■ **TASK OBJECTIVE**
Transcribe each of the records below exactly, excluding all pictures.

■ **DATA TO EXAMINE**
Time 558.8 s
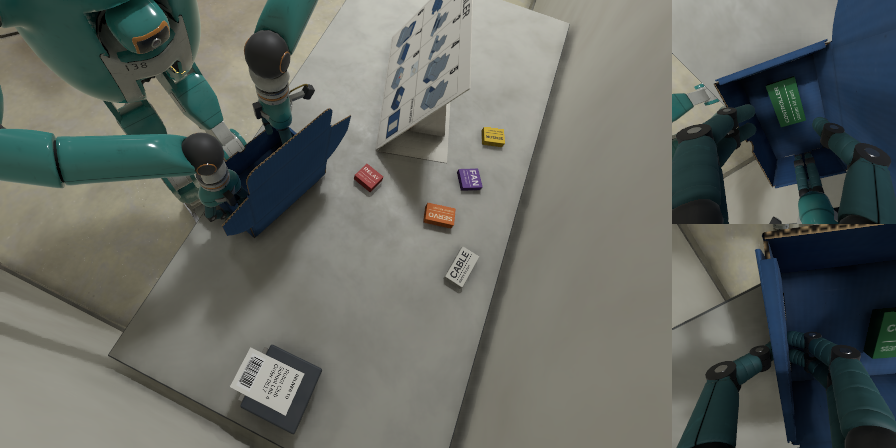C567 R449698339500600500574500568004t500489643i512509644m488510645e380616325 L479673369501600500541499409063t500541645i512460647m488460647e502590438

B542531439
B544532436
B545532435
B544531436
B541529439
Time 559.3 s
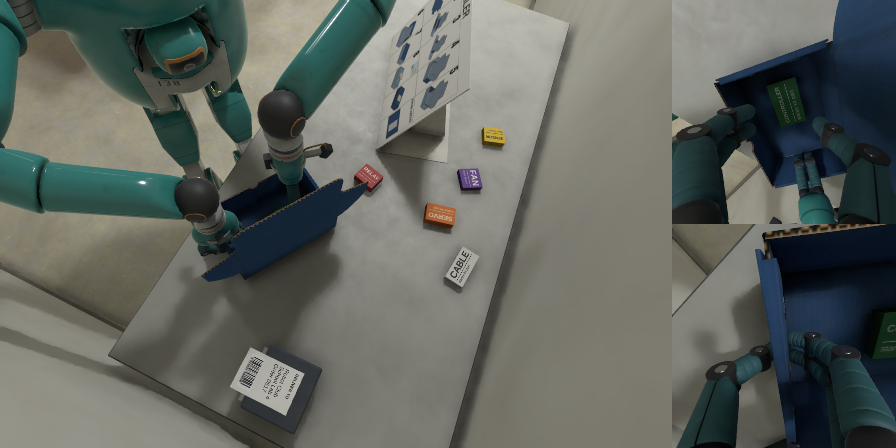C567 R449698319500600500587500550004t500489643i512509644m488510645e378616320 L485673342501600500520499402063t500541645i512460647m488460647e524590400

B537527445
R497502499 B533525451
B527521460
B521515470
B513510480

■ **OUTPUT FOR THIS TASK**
Time 558.8 s
C567 R449698339500600500574500568004t500489643i512509644m488510645e380616325 L479673369501600500541499409063t500541645i512460647m488460647e502590438

B542531439
B544532436
B545532435
B544531436
B541529439
Time 559.3 s
C567 R449698319500600500587500550004t500489643i512509644m488510645e378616320 L485673342501600500520499402063t500541645i512460647m488460647e524590400

B537527445
R497502499 B533525451
B527521460
B521515470
B513510480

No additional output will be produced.